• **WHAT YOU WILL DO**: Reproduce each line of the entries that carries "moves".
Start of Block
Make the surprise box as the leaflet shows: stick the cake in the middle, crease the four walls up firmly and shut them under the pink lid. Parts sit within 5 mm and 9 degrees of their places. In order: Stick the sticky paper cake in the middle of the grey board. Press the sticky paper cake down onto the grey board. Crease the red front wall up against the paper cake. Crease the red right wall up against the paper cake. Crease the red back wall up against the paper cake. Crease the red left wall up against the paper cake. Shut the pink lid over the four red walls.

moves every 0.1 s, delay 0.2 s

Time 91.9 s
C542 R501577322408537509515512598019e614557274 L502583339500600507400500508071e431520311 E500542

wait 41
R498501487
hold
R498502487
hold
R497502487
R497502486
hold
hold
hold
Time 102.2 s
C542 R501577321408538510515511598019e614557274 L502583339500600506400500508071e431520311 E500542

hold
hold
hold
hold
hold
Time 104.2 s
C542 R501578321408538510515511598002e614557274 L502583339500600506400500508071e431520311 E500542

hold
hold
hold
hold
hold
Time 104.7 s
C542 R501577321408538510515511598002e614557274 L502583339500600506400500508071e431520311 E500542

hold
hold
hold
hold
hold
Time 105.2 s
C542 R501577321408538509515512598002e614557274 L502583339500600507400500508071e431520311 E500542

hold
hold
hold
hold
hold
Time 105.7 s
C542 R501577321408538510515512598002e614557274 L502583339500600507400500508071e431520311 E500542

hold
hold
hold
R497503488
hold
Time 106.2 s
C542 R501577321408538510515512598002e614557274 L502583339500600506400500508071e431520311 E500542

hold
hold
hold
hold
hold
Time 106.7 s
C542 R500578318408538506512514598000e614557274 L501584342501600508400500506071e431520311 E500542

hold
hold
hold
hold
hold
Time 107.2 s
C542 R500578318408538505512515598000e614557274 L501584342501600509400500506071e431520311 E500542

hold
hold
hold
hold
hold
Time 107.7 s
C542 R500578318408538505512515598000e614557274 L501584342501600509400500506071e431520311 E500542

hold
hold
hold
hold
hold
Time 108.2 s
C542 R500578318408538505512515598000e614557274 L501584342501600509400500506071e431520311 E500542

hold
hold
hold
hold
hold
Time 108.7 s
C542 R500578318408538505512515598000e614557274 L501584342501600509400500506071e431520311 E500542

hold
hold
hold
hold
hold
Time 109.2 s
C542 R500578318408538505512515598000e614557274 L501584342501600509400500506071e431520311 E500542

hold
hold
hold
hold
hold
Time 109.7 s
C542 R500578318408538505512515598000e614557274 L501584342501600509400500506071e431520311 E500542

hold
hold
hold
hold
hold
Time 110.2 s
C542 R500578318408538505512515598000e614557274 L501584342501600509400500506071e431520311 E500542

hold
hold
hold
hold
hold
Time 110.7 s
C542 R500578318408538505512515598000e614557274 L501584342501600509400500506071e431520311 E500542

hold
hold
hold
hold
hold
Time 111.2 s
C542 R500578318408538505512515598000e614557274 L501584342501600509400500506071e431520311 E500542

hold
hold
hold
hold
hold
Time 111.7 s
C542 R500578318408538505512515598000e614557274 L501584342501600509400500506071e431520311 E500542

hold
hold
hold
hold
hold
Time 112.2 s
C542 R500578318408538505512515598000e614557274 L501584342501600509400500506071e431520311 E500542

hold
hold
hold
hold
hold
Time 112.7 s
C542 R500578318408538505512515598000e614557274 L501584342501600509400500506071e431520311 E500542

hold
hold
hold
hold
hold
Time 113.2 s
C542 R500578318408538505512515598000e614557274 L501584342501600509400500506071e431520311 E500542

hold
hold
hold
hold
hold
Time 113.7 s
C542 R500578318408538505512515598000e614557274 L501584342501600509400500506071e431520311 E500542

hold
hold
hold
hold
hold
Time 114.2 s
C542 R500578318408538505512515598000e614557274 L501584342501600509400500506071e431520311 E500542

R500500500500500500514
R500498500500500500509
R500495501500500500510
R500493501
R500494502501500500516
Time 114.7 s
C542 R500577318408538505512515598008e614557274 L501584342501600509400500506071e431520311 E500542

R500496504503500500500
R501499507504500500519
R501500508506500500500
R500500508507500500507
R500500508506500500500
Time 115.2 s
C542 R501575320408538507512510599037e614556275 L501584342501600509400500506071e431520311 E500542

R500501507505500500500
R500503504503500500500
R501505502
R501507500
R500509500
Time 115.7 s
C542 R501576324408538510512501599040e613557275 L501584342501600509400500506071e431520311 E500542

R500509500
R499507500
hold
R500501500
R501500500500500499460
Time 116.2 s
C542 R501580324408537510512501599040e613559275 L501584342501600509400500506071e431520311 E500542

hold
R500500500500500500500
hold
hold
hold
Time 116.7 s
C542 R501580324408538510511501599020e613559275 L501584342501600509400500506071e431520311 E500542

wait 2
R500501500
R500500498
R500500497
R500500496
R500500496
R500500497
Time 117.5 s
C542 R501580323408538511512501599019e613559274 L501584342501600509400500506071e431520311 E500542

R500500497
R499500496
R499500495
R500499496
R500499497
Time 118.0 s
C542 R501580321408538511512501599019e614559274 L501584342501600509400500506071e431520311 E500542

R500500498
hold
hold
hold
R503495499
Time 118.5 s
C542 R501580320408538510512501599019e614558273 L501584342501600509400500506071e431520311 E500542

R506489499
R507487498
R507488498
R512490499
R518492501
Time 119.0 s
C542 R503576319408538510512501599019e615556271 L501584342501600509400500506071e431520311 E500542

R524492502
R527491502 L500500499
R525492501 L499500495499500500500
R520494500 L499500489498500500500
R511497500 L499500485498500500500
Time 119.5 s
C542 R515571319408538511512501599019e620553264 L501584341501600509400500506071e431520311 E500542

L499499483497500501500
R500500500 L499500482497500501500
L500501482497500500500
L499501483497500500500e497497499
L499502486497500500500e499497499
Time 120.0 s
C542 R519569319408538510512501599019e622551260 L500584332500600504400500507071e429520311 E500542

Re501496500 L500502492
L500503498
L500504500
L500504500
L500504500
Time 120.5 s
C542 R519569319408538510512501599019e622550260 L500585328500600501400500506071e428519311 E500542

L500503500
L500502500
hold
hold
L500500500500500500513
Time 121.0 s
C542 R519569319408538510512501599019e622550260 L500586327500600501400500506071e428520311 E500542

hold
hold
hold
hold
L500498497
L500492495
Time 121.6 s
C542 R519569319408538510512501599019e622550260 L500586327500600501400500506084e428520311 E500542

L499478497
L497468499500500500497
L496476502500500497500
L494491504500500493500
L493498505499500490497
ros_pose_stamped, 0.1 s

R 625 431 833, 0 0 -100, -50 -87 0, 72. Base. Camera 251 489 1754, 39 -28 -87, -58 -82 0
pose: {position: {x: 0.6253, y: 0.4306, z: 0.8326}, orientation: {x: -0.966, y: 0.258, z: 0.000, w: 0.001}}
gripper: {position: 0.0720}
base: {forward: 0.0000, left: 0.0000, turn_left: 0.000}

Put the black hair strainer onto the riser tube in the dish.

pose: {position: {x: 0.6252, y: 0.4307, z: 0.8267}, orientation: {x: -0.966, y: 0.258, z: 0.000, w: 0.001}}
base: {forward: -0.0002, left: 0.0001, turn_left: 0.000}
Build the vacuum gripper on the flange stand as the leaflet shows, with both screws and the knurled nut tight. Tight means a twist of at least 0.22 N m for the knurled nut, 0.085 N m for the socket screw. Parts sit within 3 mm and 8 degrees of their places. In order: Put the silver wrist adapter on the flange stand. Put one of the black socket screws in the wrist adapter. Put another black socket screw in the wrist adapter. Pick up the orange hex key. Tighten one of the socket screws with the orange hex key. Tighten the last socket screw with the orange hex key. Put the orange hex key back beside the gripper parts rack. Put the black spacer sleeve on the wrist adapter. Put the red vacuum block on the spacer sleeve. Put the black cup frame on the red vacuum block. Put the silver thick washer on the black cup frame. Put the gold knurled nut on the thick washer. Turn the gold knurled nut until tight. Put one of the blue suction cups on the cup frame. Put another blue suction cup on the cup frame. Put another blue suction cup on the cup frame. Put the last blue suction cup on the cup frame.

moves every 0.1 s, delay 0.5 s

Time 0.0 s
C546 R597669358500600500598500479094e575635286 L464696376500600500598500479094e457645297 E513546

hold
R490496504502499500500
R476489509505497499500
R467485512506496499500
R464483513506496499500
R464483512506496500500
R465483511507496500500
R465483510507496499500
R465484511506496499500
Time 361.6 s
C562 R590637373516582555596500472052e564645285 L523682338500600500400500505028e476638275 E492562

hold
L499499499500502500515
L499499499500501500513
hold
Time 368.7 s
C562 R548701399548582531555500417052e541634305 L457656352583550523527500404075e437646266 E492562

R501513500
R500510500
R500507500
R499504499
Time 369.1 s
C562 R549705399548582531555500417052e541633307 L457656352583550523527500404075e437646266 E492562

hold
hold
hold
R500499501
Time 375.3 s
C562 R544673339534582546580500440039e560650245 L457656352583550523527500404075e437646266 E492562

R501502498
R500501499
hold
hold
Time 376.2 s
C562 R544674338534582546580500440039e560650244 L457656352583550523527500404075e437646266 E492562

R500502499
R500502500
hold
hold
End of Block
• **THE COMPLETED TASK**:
moves every 0.1 s, delay 0.2 s
moves every 0.1 s, delay 0.5 s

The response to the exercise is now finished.